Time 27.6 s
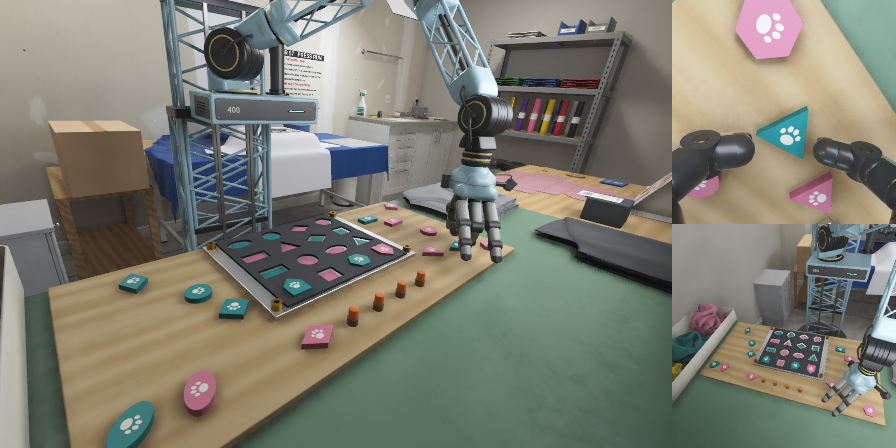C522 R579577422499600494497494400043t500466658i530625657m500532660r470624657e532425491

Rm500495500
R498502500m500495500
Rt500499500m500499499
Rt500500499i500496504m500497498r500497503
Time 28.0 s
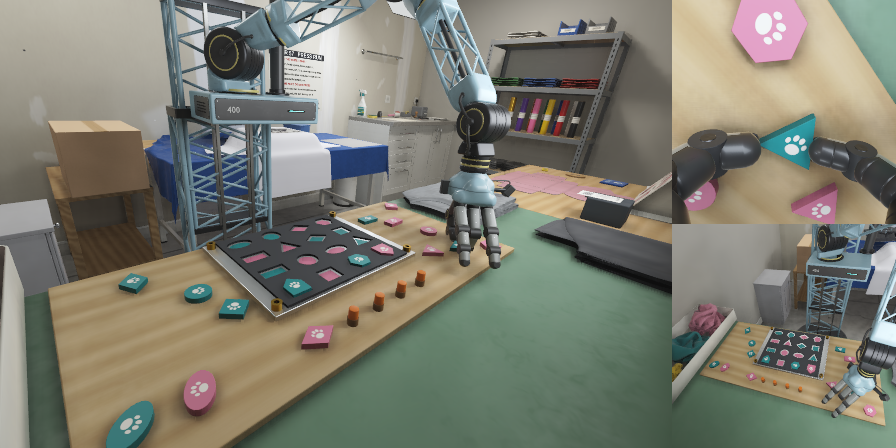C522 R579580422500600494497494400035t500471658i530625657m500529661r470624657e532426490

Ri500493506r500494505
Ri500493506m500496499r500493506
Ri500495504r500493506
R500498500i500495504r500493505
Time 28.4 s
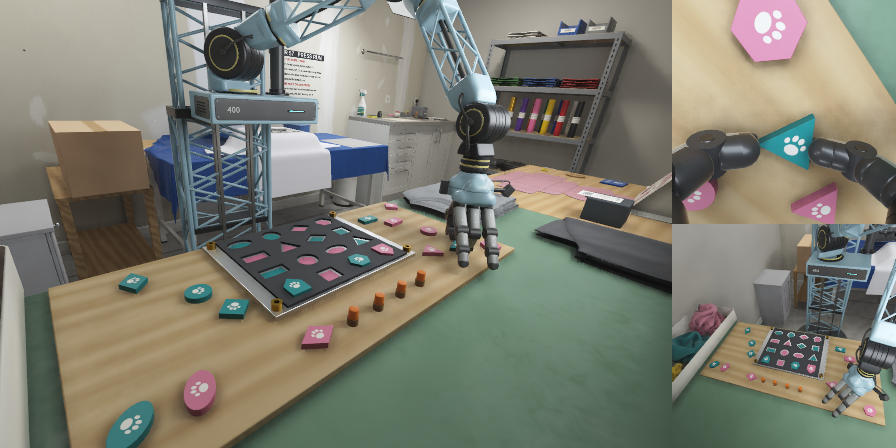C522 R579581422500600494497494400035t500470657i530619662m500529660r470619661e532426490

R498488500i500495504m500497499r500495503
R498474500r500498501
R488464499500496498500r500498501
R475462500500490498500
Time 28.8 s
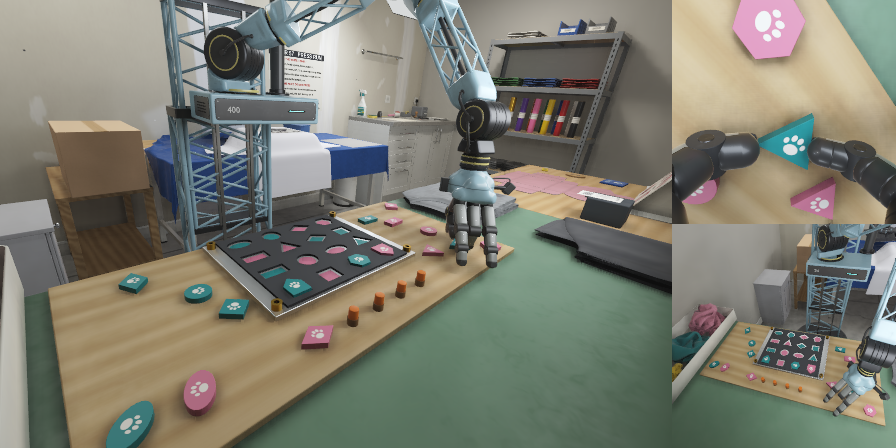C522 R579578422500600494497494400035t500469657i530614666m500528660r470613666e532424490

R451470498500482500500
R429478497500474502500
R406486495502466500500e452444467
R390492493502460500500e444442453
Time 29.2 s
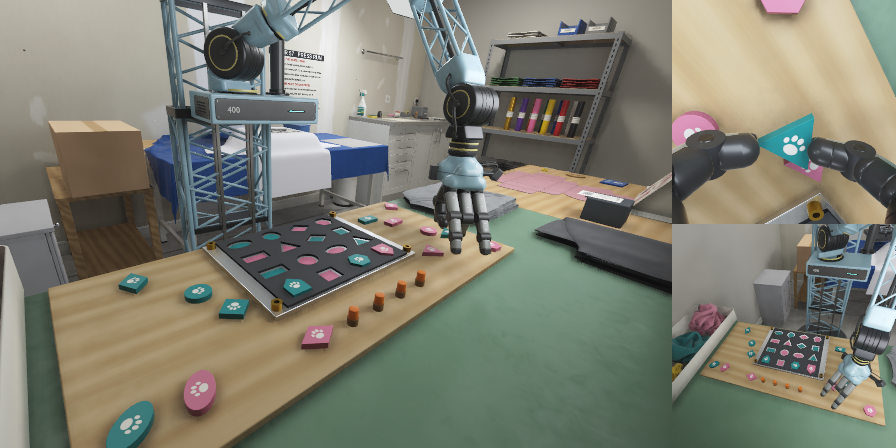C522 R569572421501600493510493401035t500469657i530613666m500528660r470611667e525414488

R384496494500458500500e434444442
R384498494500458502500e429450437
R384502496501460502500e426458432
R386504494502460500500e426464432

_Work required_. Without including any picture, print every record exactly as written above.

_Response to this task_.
Time 27.6 s
C522 R579577422499600494497494400043t500466658i530625657m500532660r470624657e532425491

Rm500495500
R498502500m500495500
Rt500499500m500499499
Rt500500499i500496504m500497498r500497503
Time 28.0 s
C522 R579580422500600494497494400035t500471658i530625657m500529661r470624657e532426490

Ri500493506r500494505
Ri500493506m500496499r500493506
Ri500495504r500493506
R500498500i500495504r500493505
Time 28.4 s
C522 R579581422500600494497494400035t500470657i530619662m500529660r470619661e532426490

R498488500i500495504m500497499r500495503
R498474500r500498501
R488464499500496498500r500498501
R475462500500490498500
Time 28.8 s
C522 R579578422500600494497494400035t500469657i530614666m500528660r470613666e532424490

R451470498500482500500
R429478497500474502500
R406486495502466500500e452444467
R390492493502460500500e444442453
Time 29.2 s
C522 R569572421501600493510493401035t500469657i530613666m500528660r470611667e525414488

R384496494500458500500e434444442
R384498494500458502500e429450437
R384502496501460502500e426458432
R386504494502460500500e426464432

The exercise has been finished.